A S. E. Mons. FADDOUL porgiamo i nostri più sentiti auguri, assicurandogli le nostre
preghiere affinché il Signore gli dia la forza e non gli faccia mancare il Suo sostegno durante il
suo Ministero Episcopale.
***
***
COLOSSEO ROSSO, COME IL SANGUE
DEI CRISTIANI PERSEGUITATI
La pioggia non ha reso meno intenso il colore rosso di cui è stato illuminato il Colosseo in
ricordo e memoria dei martiri cristiani.
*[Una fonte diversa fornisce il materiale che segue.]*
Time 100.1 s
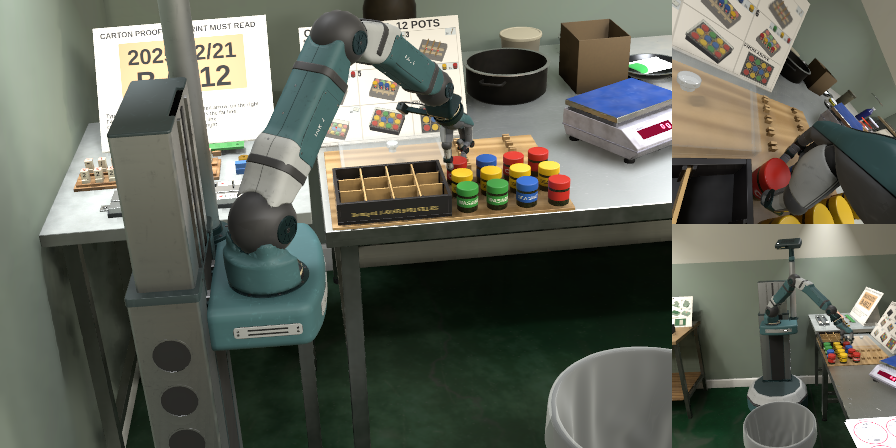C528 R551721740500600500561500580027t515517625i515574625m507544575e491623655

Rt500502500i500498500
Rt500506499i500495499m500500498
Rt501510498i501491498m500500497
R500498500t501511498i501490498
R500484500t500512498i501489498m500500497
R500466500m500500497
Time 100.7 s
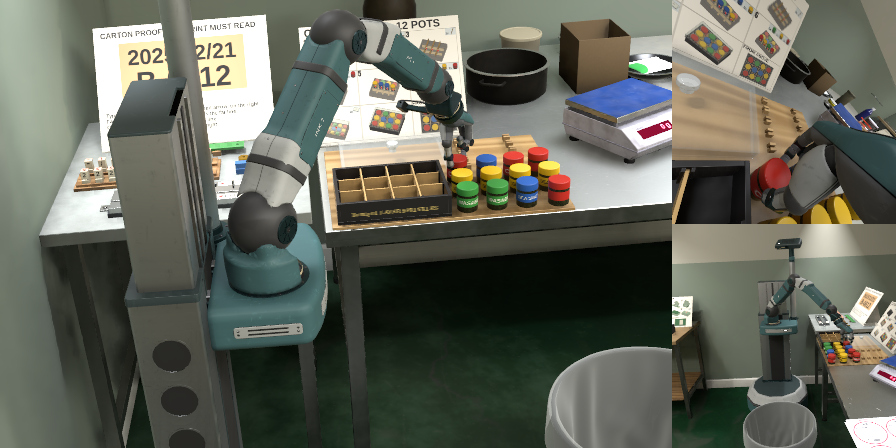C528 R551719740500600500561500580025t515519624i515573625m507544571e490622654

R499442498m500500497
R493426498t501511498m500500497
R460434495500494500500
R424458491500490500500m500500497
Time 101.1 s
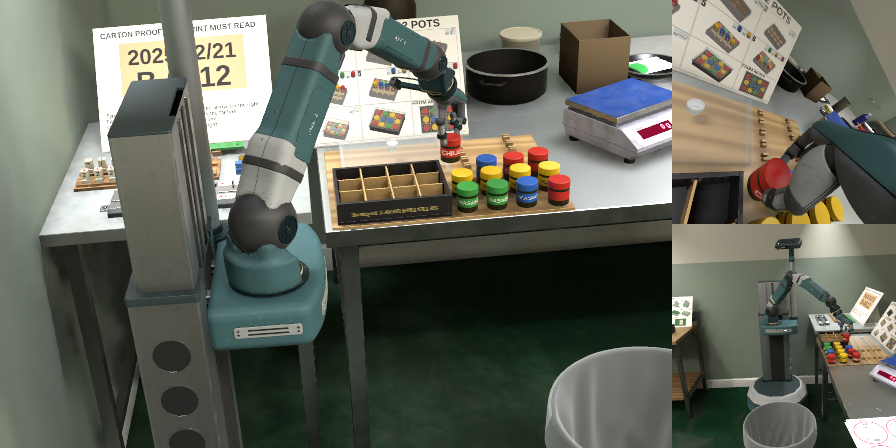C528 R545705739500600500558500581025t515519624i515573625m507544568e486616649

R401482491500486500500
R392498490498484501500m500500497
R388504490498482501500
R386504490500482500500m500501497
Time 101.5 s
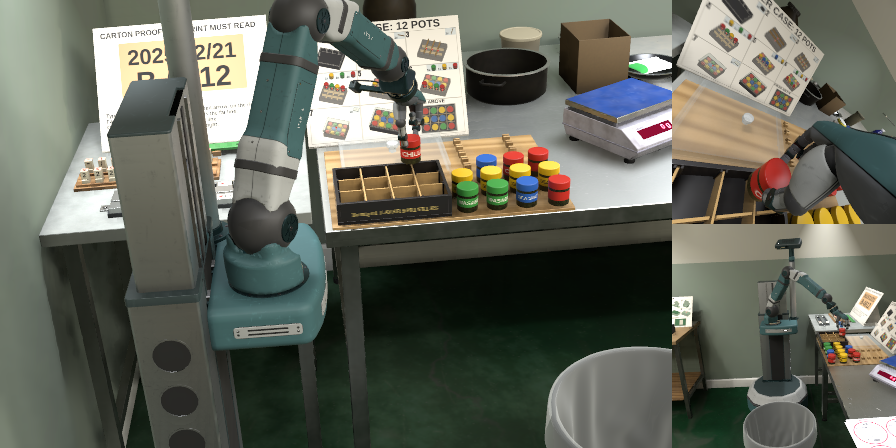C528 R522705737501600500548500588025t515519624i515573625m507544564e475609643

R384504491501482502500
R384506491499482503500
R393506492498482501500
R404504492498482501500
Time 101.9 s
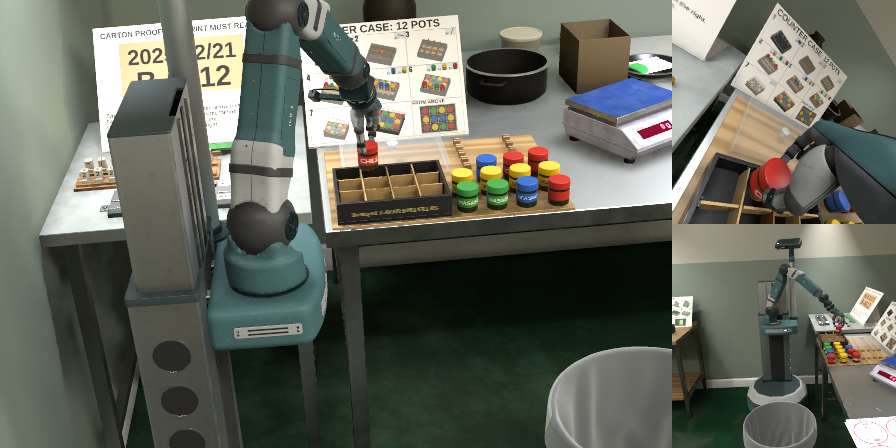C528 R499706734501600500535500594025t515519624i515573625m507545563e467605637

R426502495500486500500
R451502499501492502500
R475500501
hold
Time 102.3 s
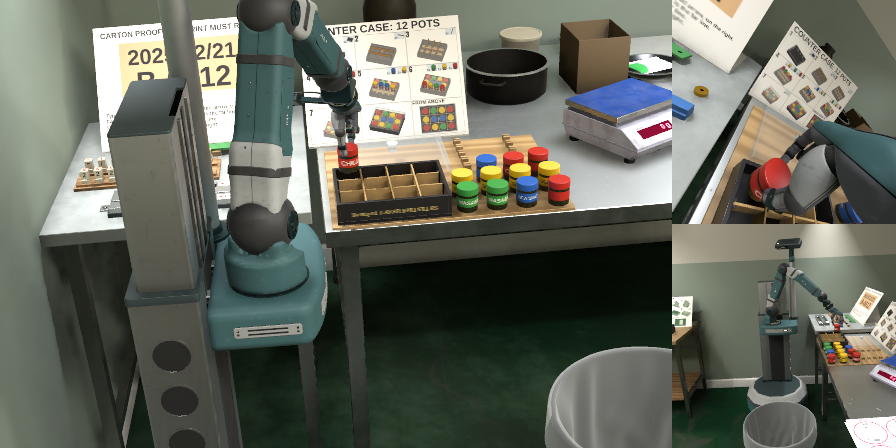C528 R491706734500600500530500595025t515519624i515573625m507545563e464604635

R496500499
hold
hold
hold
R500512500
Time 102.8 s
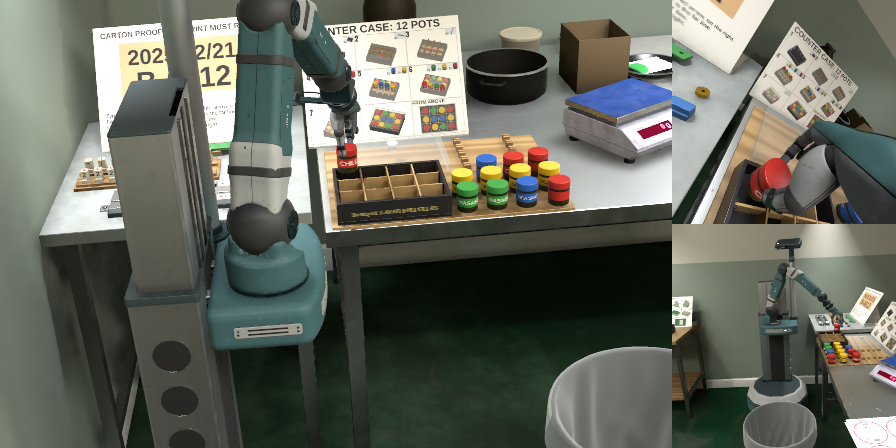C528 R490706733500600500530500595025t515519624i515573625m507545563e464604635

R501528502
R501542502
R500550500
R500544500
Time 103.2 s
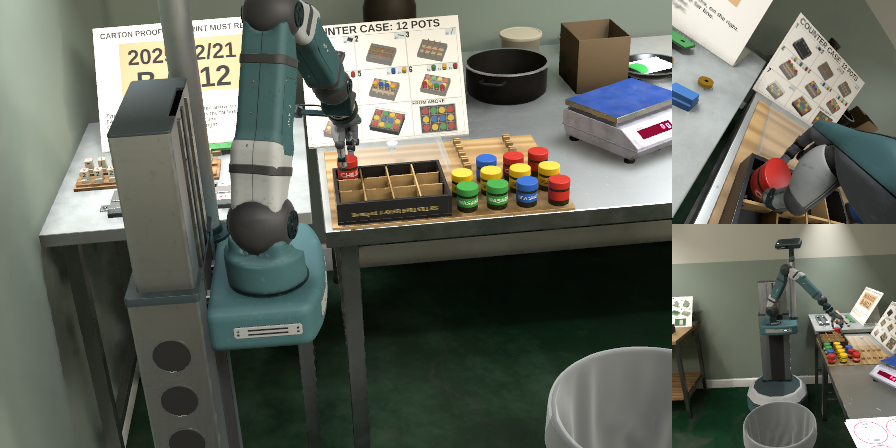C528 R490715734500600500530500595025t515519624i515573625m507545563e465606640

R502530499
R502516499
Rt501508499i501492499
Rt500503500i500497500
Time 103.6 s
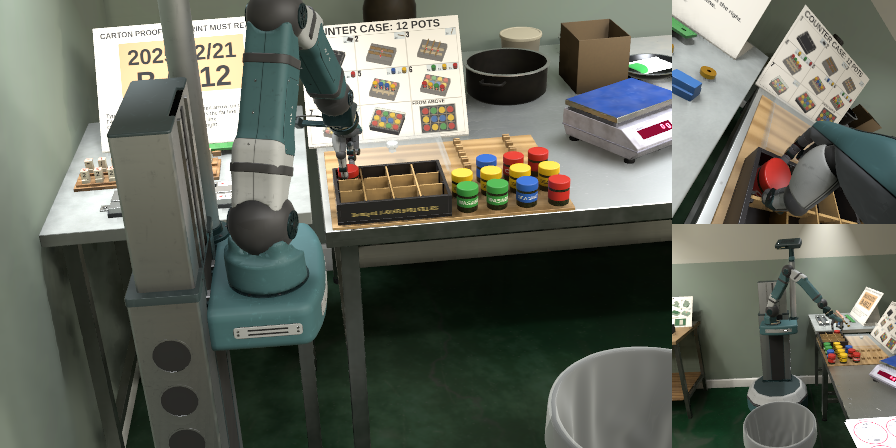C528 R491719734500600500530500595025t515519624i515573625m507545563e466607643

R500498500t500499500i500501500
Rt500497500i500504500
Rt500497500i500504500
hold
Sabato pomeriggio, 24 febbraio, con un evento
organizzato in largo Gaetana Agnesi, di fronte all’anfiteatro Flavio, la fondazione pontificia
Aiuto alla Chiesa che soffre ha tinto con fasci di luce il monumento simbolo del martirio
cristiano per ricordare il sacrificio di quanti, ancora oggi, donano la loro vita per la fede. «I
martiri sono le prime vittime di una mentalità che non riconosce la libertà né la dignità della
persona umana» ha evidenziato il cardinale segretario di Stato vaticano Pietro Parolin
auspicando che «questo appuntamento scuota le coscienze e rinnovi il messaggio salvifico
del Signore, che tanti cristiani nel mondo continuano a testimoniare, pagando anche con la
vita». Dei martiri come «testimoni coerenti e credibili» ha parlato anche monsignor Nunzio
Galantino, segretario generale della Conferenza episcopale italiana: «In un mondo che vuole
arginare la portata rivoluzionaria del Vangelo – ha detto -, il dono della vita per la fede dei
nostri fratelli ci dice che ha senso restare fedeli alla Parola». Contemporaneamente al
monumento di Roma sono state illuminate la cattedrale maronita di Sant’Elia ad Aleppo e
la chiesa di San Paolo a Mosul: la città siriana e quella irachena sono luoghi simbolo della
persecuzione cristiana in Medio Oriente. «Sentiamo la vostra vicinanza perchè questa è la
Chiesa: un corpo solo – ha detto in collegamento Skype padre Jalal Yako, missionario della
congrezione dei Rogazionisti di Messina, che opera nel nord dell’Iraq -; ringrazio anche i
musulmani qui presenti per dare la loro solidarietà alla comunità cristiana che pur tra tante
difficoltà è tornata al 50 per cento». Padre Firas Lufti, francescano della Custodia di Terra
Santa e viceparroco della chiesa di San Francesco ad Aleppo ha raccontato – collegato dalla
Siria – di una città «riunificata e che sta rinascendo dopo anni di martirio e sofferenza»:
nonostante la diaspora dei cristiani, crollati da 250mila a 30mila, «ora, assieme alla pietre,
stiamo rimettendo in piedi i profughi e gli orfani». Centrale il momento delle testimonianze di
Rebecca Bitrus, nigeriana rapita da Boko Haram, e di Masiq e Eisham Ashiq, marito e figlia di
Asia Bibi, pachistana condannata a morte per blasfemia: ricevuti da Papa Francesco nella
mattina di sabato, dal palco, nel silenzio attento e commosso dei presenti, hanno raccontato
delle persecuzioni vissute a motivo della loro fede.«Mi hanno chiesto di abbandonare la mia
religione – ha ricordato tra le lacrime Rebecca Bitrus che dalla violenza subita ha avuto un
figlio e per questo è ripudiata dal suo paese –, ma nemmeno la minaccia delle armi mi ha
convinta: mi hanno torturata e violata ma ho sempre risposto mostrando loro il mio rosario».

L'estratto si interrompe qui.